Sou particularmente favorável à hipótese de que sonhamos o tempo inteiro. A única diferença é que, dormindo, o sonho, que parecia ser coadjuvante da nossa história, assume o personagem que ele realmente é, o de protagonista da nossa vida. Wilfred Bion pensava os sonhos como uma forma de elaboração. Um exemplo mais didático é com a digestão: o sonho seria como o sistema digestivo das emoções e experiências, transformando-as em palavras, associações, pensamentos. A agonia, o terror, portanto, é justamente aquilo que não pode ser sonhado.


Caminhando por esse sentido, autores como Thomas Ogden diferenciam os terrores noturnos dos pesadelos. Enquanto os pesadelos são sonhos que despertam medo, mas que possuem algum grau de elaboração onírica, os terrores noturnos são "impressões sensórias brutas relacionadas à experiência emocional". Isso ajuda um pouco a refletirmos sobre os terrores tão comuns em pacientes com stress pós-traumático, em que a situação aterrorizante pode ser constantemente revivenciada ao dormir. Para Ogden, esses pacientes buscam "ajuda para sonharem sua experiência não sonhada e insonhável" (em "Esta Arte da Psicanálise").  

Sonhos habitados


O sonho é, portanto, um produto da biografia do sonhador. Dessa forma, interpretações universais não são possíveis. Não existiria um significado único, por exemplo, para sonhar com um determinado tipo de animal ou um determinado tipo de situação. No contexto clínico, o relato de um sonho acaba funcionando mais como um instigador de associações, ou seja, o que vem à mente a partir do sonho, da experiência do sonho, dos elementos que surgiram nele.

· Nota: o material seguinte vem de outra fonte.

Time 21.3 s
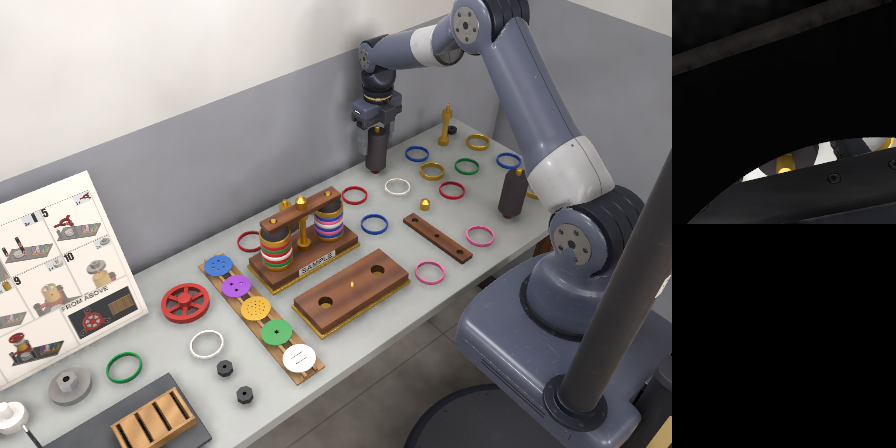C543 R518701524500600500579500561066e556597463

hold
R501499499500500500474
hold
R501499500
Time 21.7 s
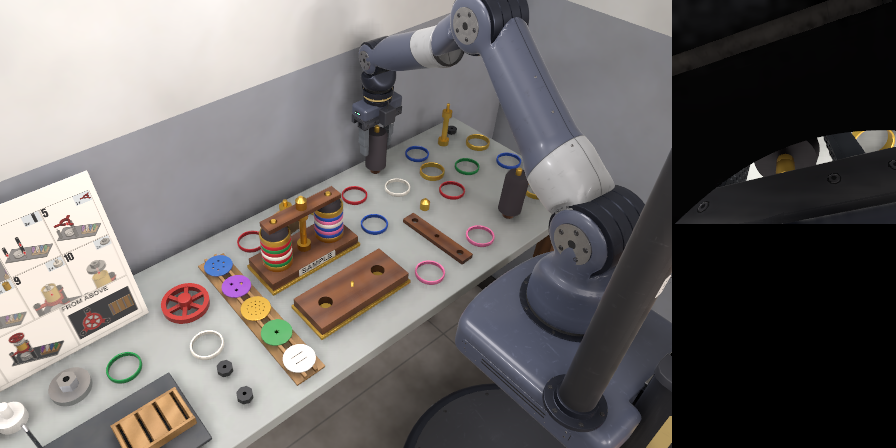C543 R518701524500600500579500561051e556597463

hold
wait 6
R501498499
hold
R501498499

De tal modo que a ideia de interpretação não deve ser de pacificar a mente do sonhador, mas justamente de mantê-la ainda mais curiosa sobre seu próprio mundo interno, produzindo, portanto, novos sonhos, ao invés de respostas que fornecem a ilusão de conquista de si. É mais como um navegador que, do barco, avista uma terra que lhe é estranha. Uma possibilidade é simplesmente dar um nome àquele pedaço e seguir em frente para a rota previsível. Outra possibilidade é direcionar o leme para o desconhecido, um pouco no sentido do que Bion chamava de "capacidade negativa": a capacidade de tolerar a dúvida e a incerteza, sem pressa para transformar em um frágil conhecimento.

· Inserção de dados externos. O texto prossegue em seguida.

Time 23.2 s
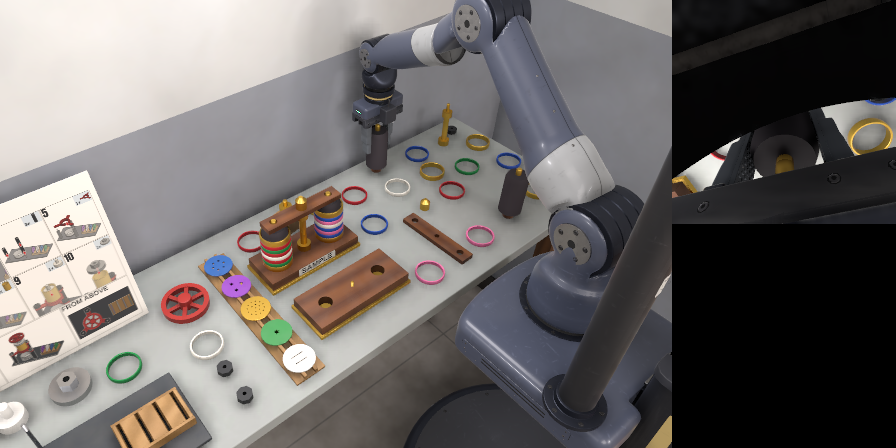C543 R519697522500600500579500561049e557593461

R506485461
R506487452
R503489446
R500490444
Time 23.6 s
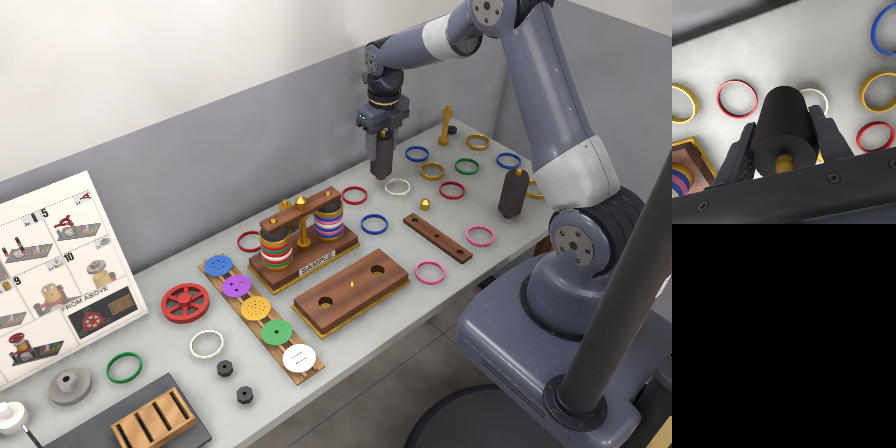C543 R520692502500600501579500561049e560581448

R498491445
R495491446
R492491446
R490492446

Afinal de contas, tratar o desconhecido como um já conhecido é justamente o que poderíamos chamar de sintomas. A expectativa da morte, por exemplo, talvez resulte em tanta ansiedade e medo não pelo que há nela de tão desconhecido, mas em razão do que achamos que a conhecemos. Acreditamos, por exemplo, que a morte será uma grande solidão ou um grande esquecimento, parecido com nosso tão conhecido abandono, constituinte da vida humana. Para outros, a morte talvez seja como uma dor, só que incessantemente reproduzida, como uma cãibra infinita. Os mais catastróficos chegam a pensar que morrer é ficar preso em um caixão, mudo, com o grito abafado pela terra. Aceitamos todas as hipóteses, incluindo as mais absurdas, menos uma: a de que simplesmente não podermos conhecer.


Inapreensível


Freud também usava a expressão "umbigo do sonho" para representar o que há nele de desconhecido, inapreensível. Sonhando, os seres que nos habitam (ou nossas fantasias, se preferir) começam a dançar, criando cenas desconcertantes, como expressa em verso a poeta polonesa Wislawa Szymborska: "Meus sonhos — nem eles são como deveriam, habitados". Assim, com os sonhos possuímos uma relação de estranha intimidade. Uma intimidade tão grande e intensa, talvez, que parece não nos pertencer, como se falasse de um outro mundo, assim como se chegarmos perto demais de qualquer objeto, não conseguimos mais enxergar e tudo fica escuro.


Ainda desse modo, o espaço analítico deve propiciar ao analisando um ambiente sonhante, ou seja, um espaço em que ele se sinta livre para associar, deslizar em seus significantes com liberdade, sem temer julgamentos. Da mesma forma, o analista deve se permitir uma escuta sonhante, que não fique presa à necessidade de compreensão, pois essa pode obstruir o alcance da experiência analítica.